Cancer-associated SF3B1 mutations affect alternative splicing by promoting alternative branchpoint usage

• Published in: Nature communications Vol. 7; no. 1; pp. 10615 - 12
• Main Authors: Alsafadi, Samar, Houy, Alexandre, Battistella, Aude, Popova, Tatiana, Wassef, Michel, Henry, Emilie, Tirode, Franck, Constantinou, Angelos, Piperno-Neumann, Sophie, Roman-Roman, Sergio, Dutertre, Martin, Stern, Marc-Henri
• Format: Journal Article
• Language: English
• Published: London Nature Publishing Group UK 04.02.2016; Nature Publishing Group; Nature Portfolio
• Subjects: 13/44; 38/77; 38/89; 631/208/737; 631/337/1645/1946; 631/67/68; Alternative Splicing - genetics; Cell Line, Tumor; Genetics; HEK293 Cells; Humanities and Social Sciences; Humans; Immunoblotting; Immunoprecipitation; Life Sciences; Melanoma; Melanoma - genetics; multidisciplinary; Mutation; Phosphoproteins - genetics; Ribonucleoprotein, U2 Small Nuclear - genetics; RNA Splice Sites - genetics; RNA Splicing Factors; Science; Science (multidisciplinary); Sequence Analysis, DNA; Sequence Analysis, RNA; Uveal Neoplasms - genetics
• ISSN: 2041-1723; 2041-1723
• DOI: 10.1038/ncomms10615

Hotspot mutations in the spliceosome gene SF3B1 are reported in ∼20% of uveal melanomas. SF3B1 is involved in 3′-splice site (3′ss) recognition during RNA splicing; however, the molecular mechanisms of its mutation have remained unclear.
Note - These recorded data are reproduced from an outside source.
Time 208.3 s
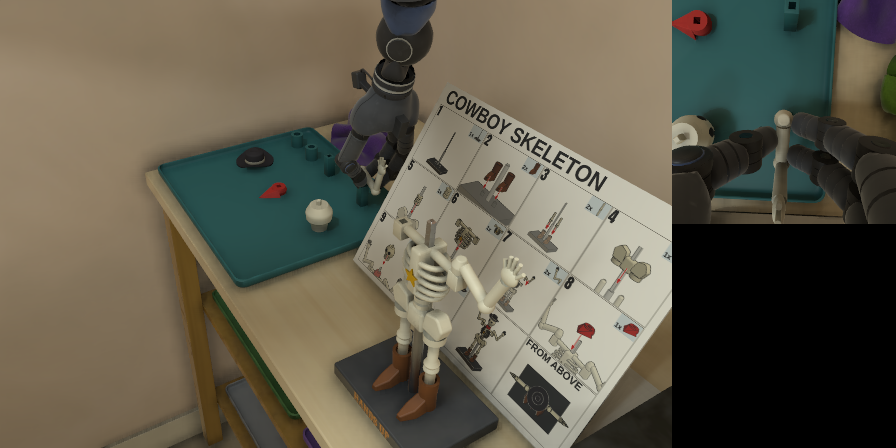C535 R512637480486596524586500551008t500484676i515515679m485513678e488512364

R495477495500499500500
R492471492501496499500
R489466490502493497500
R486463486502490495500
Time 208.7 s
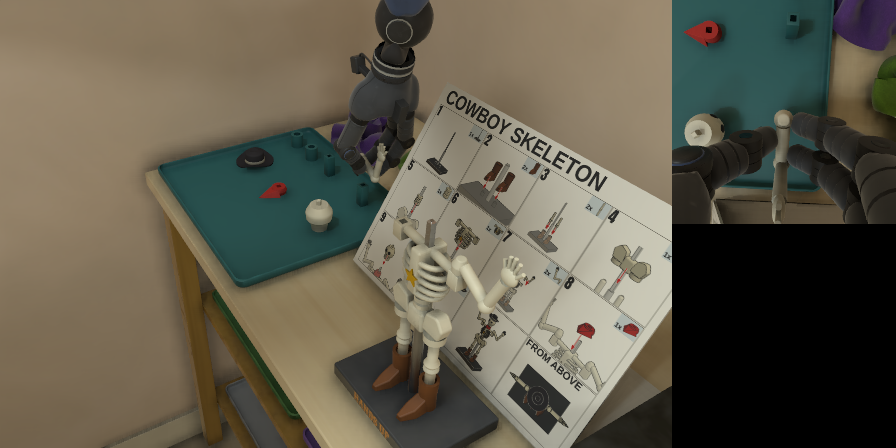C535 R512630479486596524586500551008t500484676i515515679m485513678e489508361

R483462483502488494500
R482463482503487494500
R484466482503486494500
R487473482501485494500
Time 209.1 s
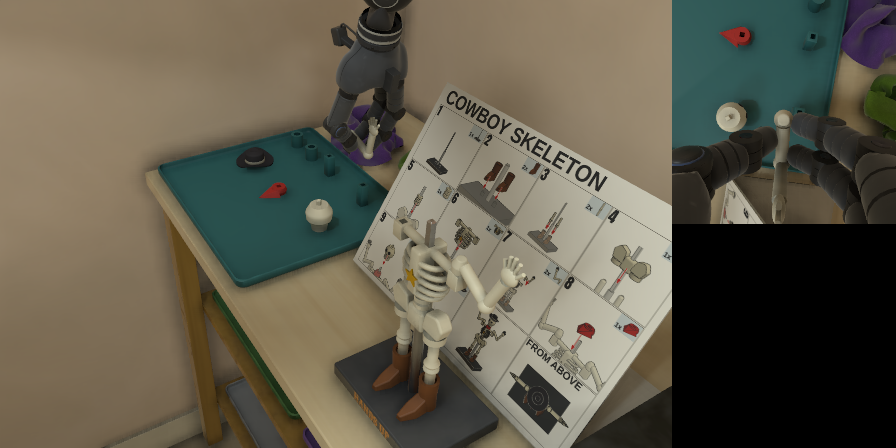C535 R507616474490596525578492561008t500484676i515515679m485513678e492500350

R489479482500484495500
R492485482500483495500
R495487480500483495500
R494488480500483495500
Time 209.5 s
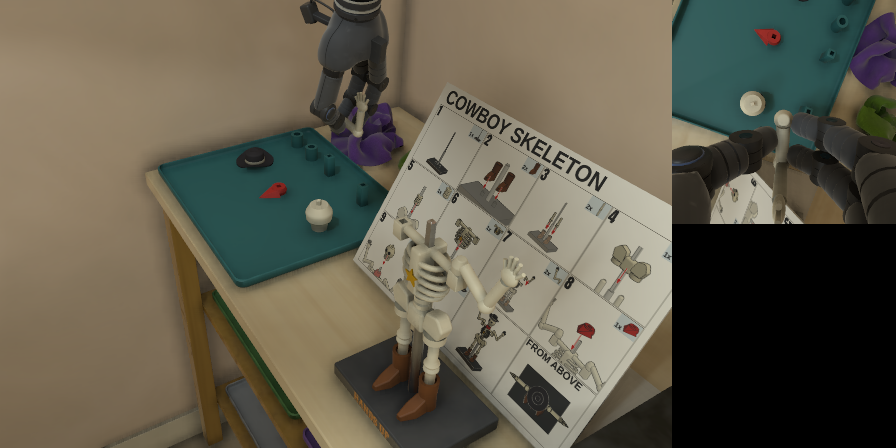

Here we show, using RNA-Seq analyses of uveal melanoma, that the SF3B1 R625/K666 mutation results in deregulated splicing at a subset of junctions, mostly by the use of alternative 3′ss. Modelling the differential junctions in SF3B1 WT and SF3B1 R625/K666 cell lines demonstrates that the deregulated splice pattern strictly depends on SF3B1 status and on the 3’ss-sequence context. SF3B1 WT knockdown or overexpression do not reproduce the SF3B1 R625/K666 splice pattern, qualifying SF3B1 R625/K666 as change-of-function mutants. Mutagenesis of predicted branchpoints reveals that the SF3B1 R625/K666 -promoted splice pattern is a direct result of alternative branchpoint usage. Altogether, this study provides a better understanding of the mechanisms underlying splicing alterations induced by mutant SF3B1 in cancer, and reveals a role for alternative branchpoints in disease. Mutations in the splicing factor SF3B1 are found in uveal melanoma. Here, Alsafadi et al . use RNA-sequencing data from these cancers and experimental models, and show that mutant SF3B1 promotes alternative branchpoints in a specific gene subset and that the mutant protein gains a new function.